Tears ran down her cheeks and I brushed them away with my thumbs. “What did that letter say, sweetheart? What reason did he give you?”
“He said things got out of hand. That he’d never meant for it to go as far as it did. Initially, it was him trying to better his brother. The Charons weren’t a real MC. Not like the Iron Hammers, so he joined them. Well, he prospected with them. Before he got patched in, he’d discovered that selling information was a great way to make money. He didn’t say who asked him to go, just that he was asked to go north to gather secrets. Turned out he was good at finding out information he shouldn’t know. I guess he got greedy when he figured out it was easier to steal money from those he was investigating, rather than simply sell the information he found.

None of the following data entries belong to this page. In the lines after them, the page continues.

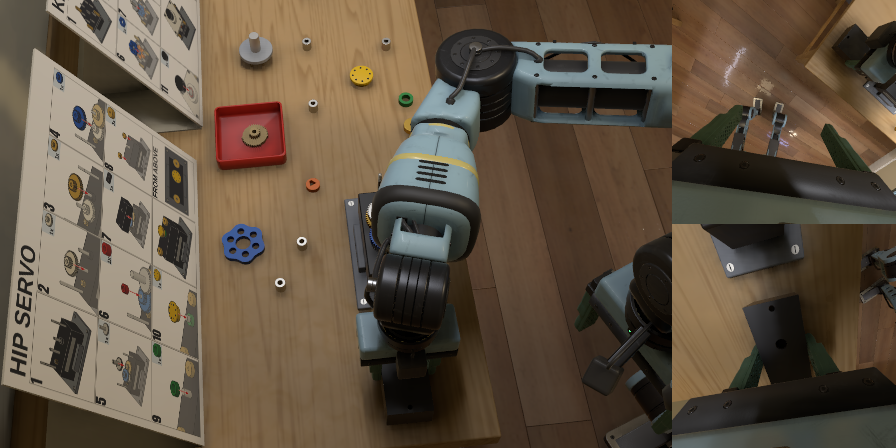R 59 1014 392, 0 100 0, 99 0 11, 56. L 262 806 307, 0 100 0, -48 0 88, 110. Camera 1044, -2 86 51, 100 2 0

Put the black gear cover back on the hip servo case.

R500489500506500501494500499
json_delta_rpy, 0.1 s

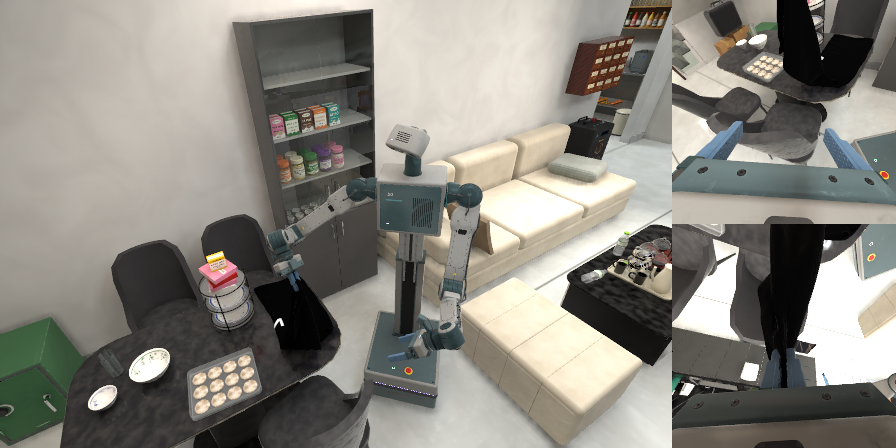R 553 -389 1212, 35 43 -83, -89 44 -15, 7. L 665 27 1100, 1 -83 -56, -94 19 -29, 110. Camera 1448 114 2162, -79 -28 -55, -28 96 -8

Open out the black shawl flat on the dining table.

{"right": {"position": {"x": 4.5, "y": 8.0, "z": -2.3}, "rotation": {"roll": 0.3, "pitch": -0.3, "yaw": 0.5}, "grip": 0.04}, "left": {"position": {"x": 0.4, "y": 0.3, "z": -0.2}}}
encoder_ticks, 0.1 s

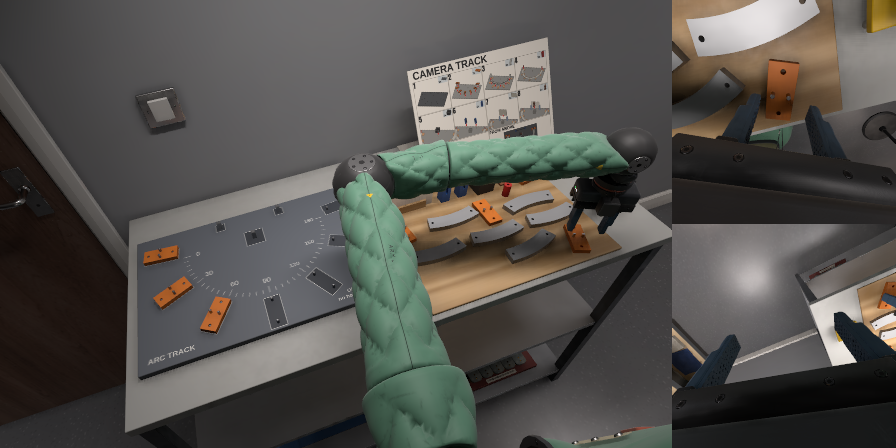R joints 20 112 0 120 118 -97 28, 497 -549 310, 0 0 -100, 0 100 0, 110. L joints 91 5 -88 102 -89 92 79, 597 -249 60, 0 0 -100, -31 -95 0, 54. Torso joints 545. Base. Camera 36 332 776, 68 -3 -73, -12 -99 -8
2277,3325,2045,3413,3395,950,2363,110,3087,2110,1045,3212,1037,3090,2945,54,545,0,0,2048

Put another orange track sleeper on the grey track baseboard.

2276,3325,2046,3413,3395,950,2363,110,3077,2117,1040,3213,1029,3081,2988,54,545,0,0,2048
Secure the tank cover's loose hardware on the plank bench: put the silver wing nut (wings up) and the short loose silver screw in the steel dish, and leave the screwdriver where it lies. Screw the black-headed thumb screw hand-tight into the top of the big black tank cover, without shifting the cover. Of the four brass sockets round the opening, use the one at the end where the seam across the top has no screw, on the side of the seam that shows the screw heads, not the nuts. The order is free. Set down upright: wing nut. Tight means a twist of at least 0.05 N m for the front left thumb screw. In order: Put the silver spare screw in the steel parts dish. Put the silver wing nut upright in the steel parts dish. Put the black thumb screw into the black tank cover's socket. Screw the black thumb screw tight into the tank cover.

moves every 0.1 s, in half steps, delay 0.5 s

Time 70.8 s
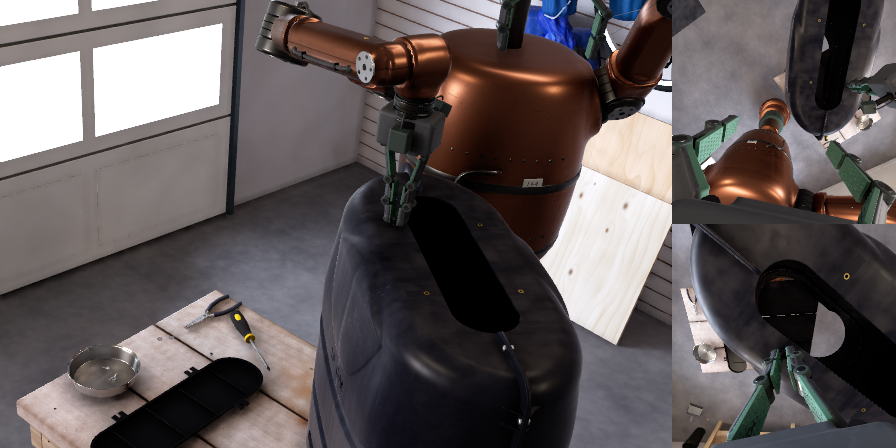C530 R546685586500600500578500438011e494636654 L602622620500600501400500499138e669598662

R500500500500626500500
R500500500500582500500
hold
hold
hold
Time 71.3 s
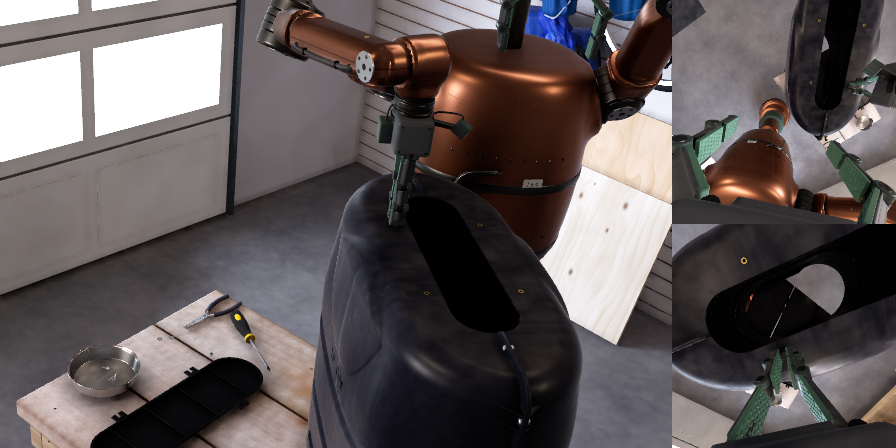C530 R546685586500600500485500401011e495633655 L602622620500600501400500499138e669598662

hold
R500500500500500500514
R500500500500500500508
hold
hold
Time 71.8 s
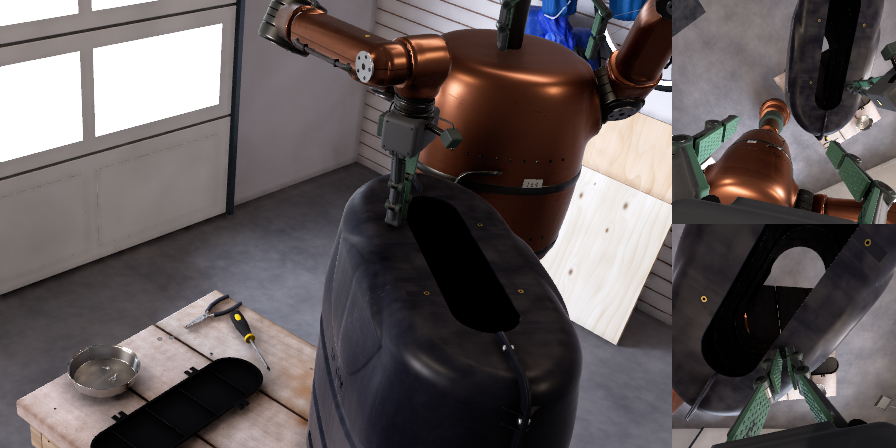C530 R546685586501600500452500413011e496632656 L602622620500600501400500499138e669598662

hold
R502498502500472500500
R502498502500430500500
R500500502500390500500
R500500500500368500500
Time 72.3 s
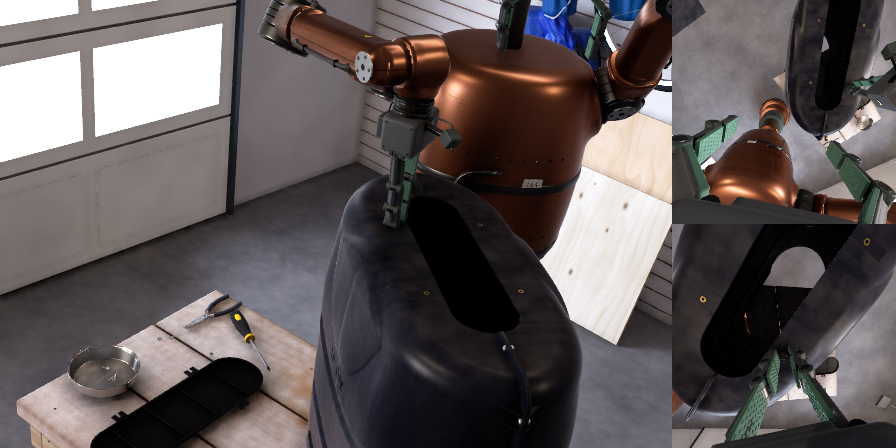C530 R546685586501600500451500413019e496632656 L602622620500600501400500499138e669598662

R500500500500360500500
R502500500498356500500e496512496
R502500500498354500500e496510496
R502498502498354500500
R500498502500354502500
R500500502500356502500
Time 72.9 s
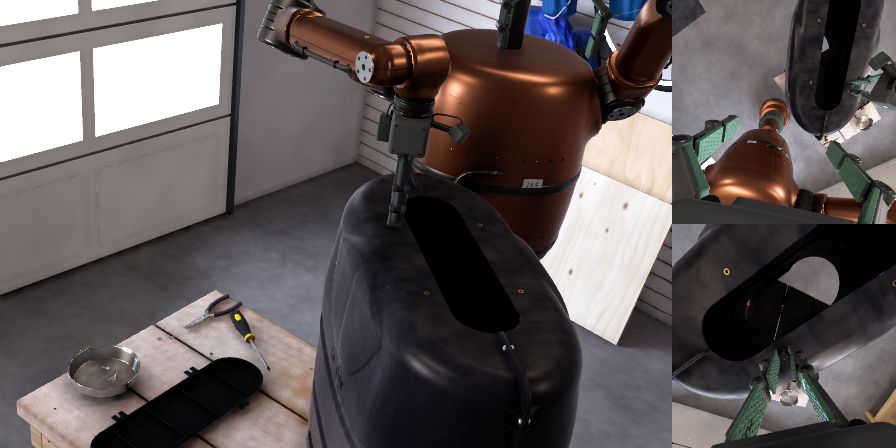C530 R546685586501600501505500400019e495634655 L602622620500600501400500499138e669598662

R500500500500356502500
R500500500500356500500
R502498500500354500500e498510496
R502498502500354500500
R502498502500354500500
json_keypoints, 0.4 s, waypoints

“He stole from the L.A. mob. That was what Antonio was after–missing millions my dad had taken from his family.” She paused to scoff. “Crazy bastard put it all in an offshore account and siphoned off the interest to live on. He didn’t even live large on the stolen money. In the letter he said he was fairly sure Antonio’s family would catch up to him at some point, and that he hoped I wouldn’t be hurt when they did. He said he was sorry and that if I hadn’t already, I should go find my Uncle Clint for protection.”
Her voice cracked and I pressed her face against my chest as I wrapped her tightly against me, trying to take away the pain that was wracking her body. My poor girl. Her father’s jealousy, then his greed, had cost her so much.
“I’m so fucking sorry, baby.”
She didn’t respond, just tightened her arms around my waist. I could feel the dampness of her tears against my bare chest and it had my heart aching for her. I stood there, simply holding her, stroking her hair and back as she cried and shuddered against me. I couldn’t remember a time when I’d willingly held a crying woman. I’d tried to comfort a couple of foster sisters over the years when they’d been upset, but I hadn’t wanted to have their tears on me. With Silk, I wanted her to lean on me. I needed her to give me her tears and her pain so I could help bare the load for her.
Fuck, I was in so deep with this woman and I had no idea how she truly felt about me. Did she feel the same connection? Or was I simply convenient because I was around and was willing to stand up to the club for her?